Xinjiang Factor in China’s Arab World Strategy
IITM CSC Article #61
15 July 2013
Xinjiang Factor in China’s Arab World Strategy
When Xinjiang turns violent, People’s Republic of China identifies three evils of separatism, extremism and terrorism as the reason. Often, the Chinese regime holds East Turkestan Islamic Movement (ETIM) as responsible for instigating violence. China accuses ETIM for using some anti Chinese elements among the Uighur Muslim community to create instability in Xinjiang. This year the frequency of violence has been one of the serious concerns of China. Bachu County of Kashgar prefecture as well as Southern Hotan prefecture witnessed violence that left more than 20 people dead in the last week of April. A few days before the fourth anniversary of 2009 Urumqi riots, township of Lukqun in Shanshan County also experienced violence with a death toll of 35. Unlike the past, the Chinese regime directly hinted at the role of Syrian rebel forces in assisting and instigating violence in Xinjiang. Though China has consistently linked Xinjiang violence to the global jihadi movement and to overseas Uighur activists, this time China has gone one step ahead by blaming the Syrian rebels. Beijing also underscored the role of US in creating instability in China.
Chinese state media claim that Uighur fundamentalists from the East Turkestan secessionist faction managed to travel to Turkey and join the Syrian rebellion, where they were given training and sent back to China to carry out attacks. The Global Times reported that some members of the East Turkestan faction had moved from Turkey into Syria. Authorities had arrested a 23-year-old youth, named Maimaiti Aili, belonging to the East Turkestan Islamic Movement (ETIM) who had taken part in the Syrian war. Though the overseas Uighurs denounced the Chinese claim as misperception, the Chinese regime might be focusing on larger goals through the internationalization of Uighur violence. China makes comparisons between Xinjiang and Chechen separatism and also accuses Syrian rebels and US for prompting violence by using the extremist factions among Uighurs.
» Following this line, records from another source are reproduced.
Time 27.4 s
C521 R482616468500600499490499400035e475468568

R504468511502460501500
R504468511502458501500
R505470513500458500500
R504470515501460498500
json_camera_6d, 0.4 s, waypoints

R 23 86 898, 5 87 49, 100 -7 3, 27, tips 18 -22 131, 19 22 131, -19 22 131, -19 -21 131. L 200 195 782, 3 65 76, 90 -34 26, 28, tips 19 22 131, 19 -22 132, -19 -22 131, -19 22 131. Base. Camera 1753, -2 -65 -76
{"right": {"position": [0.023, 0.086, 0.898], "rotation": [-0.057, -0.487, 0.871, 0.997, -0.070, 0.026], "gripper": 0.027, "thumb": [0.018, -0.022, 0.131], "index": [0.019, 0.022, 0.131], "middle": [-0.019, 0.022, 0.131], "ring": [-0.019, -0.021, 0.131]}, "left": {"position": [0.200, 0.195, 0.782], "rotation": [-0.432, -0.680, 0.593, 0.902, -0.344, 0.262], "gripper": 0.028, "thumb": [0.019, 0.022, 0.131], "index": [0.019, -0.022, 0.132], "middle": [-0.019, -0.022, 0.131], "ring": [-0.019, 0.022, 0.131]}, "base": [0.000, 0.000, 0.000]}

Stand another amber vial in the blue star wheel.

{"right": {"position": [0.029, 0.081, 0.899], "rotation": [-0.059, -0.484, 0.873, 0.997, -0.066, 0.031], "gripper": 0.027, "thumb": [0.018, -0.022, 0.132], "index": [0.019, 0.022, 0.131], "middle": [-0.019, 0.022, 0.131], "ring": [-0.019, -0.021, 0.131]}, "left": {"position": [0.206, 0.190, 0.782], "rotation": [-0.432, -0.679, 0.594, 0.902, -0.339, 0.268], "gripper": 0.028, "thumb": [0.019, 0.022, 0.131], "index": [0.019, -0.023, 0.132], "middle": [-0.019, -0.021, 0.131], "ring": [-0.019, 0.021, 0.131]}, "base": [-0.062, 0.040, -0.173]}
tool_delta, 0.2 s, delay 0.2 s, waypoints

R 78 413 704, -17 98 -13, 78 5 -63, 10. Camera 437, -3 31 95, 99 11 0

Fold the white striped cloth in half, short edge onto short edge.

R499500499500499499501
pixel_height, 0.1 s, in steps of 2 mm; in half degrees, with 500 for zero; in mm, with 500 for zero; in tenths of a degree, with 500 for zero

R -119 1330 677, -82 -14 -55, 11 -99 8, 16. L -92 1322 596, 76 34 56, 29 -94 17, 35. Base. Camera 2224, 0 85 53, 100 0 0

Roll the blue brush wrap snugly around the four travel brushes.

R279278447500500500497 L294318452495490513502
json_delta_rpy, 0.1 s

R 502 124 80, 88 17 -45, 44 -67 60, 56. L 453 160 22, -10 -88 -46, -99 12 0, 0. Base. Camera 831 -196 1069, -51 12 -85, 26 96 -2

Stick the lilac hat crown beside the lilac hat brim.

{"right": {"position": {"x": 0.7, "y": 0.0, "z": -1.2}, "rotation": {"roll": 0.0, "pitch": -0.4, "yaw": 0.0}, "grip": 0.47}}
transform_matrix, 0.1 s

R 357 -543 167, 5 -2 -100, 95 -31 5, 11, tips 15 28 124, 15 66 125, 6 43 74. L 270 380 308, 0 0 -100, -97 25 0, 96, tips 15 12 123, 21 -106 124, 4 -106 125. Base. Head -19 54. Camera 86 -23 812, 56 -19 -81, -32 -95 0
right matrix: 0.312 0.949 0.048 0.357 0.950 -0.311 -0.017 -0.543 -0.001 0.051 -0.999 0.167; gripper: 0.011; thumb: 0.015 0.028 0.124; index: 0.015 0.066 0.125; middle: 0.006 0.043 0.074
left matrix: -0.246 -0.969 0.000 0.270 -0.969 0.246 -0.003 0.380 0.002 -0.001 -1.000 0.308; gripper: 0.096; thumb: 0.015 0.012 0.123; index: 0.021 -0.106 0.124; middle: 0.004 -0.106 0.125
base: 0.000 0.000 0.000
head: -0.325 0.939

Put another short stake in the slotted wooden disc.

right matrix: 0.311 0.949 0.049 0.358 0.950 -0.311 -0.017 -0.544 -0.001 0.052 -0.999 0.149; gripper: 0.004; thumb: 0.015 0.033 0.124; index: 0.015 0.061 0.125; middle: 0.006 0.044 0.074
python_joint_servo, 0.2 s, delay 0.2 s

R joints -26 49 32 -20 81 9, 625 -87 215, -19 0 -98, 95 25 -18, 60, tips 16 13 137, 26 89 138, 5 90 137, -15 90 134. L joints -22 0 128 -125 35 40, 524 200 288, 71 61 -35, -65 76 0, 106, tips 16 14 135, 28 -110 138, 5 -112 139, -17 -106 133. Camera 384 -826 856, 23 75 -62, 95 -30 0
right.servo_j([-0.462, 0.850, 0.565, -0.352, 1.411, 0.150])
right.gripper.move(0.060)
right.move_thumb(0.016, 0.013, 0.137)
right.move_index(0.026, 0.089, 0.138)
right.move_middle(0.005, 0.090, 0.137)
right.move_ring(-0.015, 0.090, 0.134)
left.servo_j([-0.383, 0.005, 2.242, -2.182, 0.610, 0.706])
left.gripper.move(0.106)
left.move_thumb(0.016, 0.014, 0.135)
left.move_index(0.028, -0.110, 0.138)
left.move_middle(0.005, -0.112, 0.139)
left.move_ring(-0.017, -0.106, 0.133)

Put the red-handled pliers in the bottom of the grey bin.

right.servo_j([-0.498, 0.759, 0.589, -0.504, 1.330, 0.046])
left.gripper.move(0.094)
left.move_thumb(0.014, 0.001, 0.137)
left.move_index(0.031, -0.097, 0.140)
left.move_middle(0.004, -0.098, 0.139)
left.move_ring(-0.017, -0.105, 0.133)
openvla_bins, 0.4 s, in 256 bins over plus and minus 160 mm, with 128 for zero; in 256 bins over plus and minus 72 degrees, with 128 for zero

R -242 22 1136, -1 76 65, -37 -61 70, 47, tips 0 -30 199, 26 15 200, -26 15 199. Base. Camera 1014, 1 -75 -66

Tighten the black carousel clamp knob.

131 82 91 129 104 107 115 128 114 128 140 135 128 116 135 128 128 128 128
China’s attempt to accuse the Syrian rebels for Lukqun violence can be understood as PRC’s deliberate endeavour to address a larger question of instability created in the Middle East due to the Arab Spring. China’s stand on Syria thus supplements Russian President Vladimir Putin’s argument that US sponsored democracy has left most of the Islamic societies unstable and strengthened religious fundamentalism. China’s concern on the increasing instability in the Arab region is not new. China has underscored the regional instability caused by the “progressive forces” in these nations since the beginning of the Arab Spring.
First and foremost, China was taken by surprise about when the Arab Spring caused an unprecedented level of regional instability. Second, the massive scale of anti government protests in Syria, Bahrain, Yemen, Jordan and Egypt could galvanize and politically mobilize discontented Chinese societal groups. However, by accusing Syrian rebels of violence in Xinjiang, China has once again reiterated its permanent stance on opposition to foreign military intervention and foreign sponsored democracy. People’s Daily declared that military coup in Egypt is evidence to the argument that western style democracy is a failure in non western societies that are culturally different.
China’s articultation linking of Syrian Xinjiang and the Egyptian military coup convey a message to both its domestic and global audience. China sends out a strong message to the dissident forces in Xinjiang that the anti government sentiments propagated within China with the assistance of outsiders can only lead to chaos and instability. China has also confronted the US led western forces for creating a conducive environment for such extremist groups to flourish in the Arab region in the name of democratization.
Change in Chinese policy towards the volatile Arab region is expected in the coming days. China may come closer to Russia in expressing their mutual concerns about regional instability in the Arab region and may possibly take a pro active role. The Chinese regime is prepared to play down economic interests when it comes to its engagement with the Arab world.
Being an authoritarian state itself, PRC neither has any obligation to propagate democracy or back democratization of Syria or Egypt. Besides, China would continue to argue that sovereignty and territorial integrity of the countries should be respected. Hence China’s prolonged support to Syrian government is apparent. However, the current attempt to use the violence in Xinjiang as a reason to denounce the rebels of Syria enables China to put forth its Arab strategy. Chinese state would continue to condemn any attempt to generate political instability in the Arab region. China would also adopt a pro active role in resolving the crisis in the Arab region by projecting itself as one of the victims of Arab political instability. Thus Xinjiang violence may accelerate China’s political and diplomatic roles in the Arab world.